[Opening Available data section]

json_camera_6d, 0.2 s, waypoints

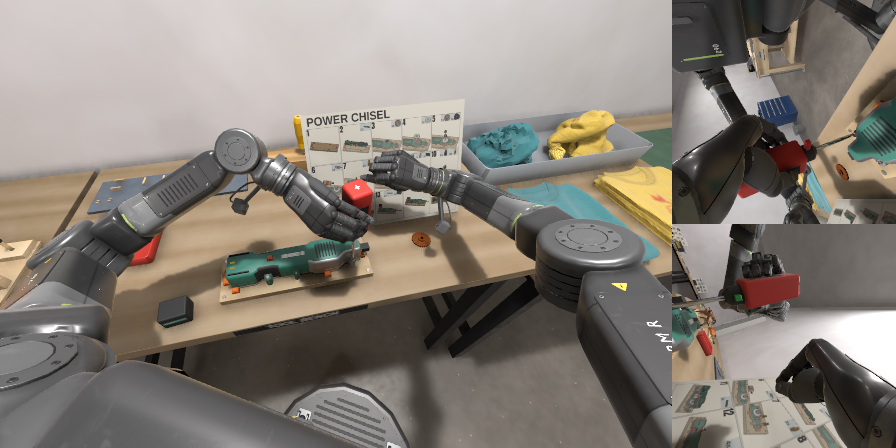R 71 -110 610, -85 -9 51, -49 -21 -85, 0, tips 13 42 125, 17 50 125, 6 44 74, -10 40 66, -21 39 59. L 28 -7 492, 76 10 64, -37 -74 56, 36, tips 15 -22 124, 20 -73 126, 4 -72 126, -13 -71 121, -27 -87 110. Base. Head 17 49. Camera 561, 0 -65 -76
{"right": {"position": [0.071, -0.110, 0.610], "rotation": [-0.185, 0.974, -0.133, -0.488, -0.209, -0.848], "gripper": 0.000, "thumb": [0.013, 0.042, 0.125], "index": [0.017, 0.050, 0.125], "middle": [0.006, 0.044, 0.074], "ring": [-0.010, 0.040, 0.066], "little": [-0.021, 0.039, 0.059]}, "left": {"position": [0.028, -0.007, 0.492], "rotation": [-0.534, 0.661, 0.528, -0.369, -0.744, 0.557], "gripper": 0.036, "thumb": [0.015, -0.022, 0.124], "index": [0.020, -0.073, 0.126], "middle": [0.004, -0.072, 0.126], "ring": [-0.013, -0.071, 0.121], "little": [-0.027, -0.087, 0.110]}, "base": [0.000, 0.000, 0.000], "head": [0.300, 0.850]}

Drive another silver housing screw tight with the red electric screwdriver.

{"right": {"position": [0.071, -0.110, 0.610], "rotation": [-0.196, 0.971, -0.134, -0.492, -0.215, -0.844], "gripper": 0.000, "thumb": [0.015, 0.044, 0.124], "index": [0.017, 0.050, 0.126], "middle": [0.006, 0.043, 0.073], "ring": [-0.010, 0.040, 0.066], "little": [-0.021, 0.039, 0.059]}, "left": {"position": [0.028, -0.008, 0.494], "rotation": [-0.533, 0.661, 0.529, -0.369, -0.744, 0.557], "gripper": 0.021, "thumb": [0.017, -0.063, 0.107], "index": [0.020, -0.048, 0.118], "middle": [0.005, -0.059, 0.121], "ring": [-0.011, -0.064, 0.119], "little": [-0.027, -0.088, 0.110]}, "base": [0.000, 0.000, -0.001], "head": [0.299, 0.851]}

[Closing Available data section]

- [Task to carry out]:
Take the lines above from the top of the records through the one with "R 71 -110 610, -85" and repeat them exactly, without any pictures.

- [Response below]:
json_camera_6d, 0.2 s, waypoints

R 71 -110 610, -85 -9 51, -49 -21 -85, 0, tips 13 42 125, 17 50 125, 6 44 74, -10 40 66, -21 39 59. L 28 -7 492, 76 10 64, -37 -74 56, 36, tips 15 -22 124, 20 -73 126, 4 -72 126, -13 -71 121, -27 -87 110. Base. Head 17 49. Camera 561, 0 -65 -76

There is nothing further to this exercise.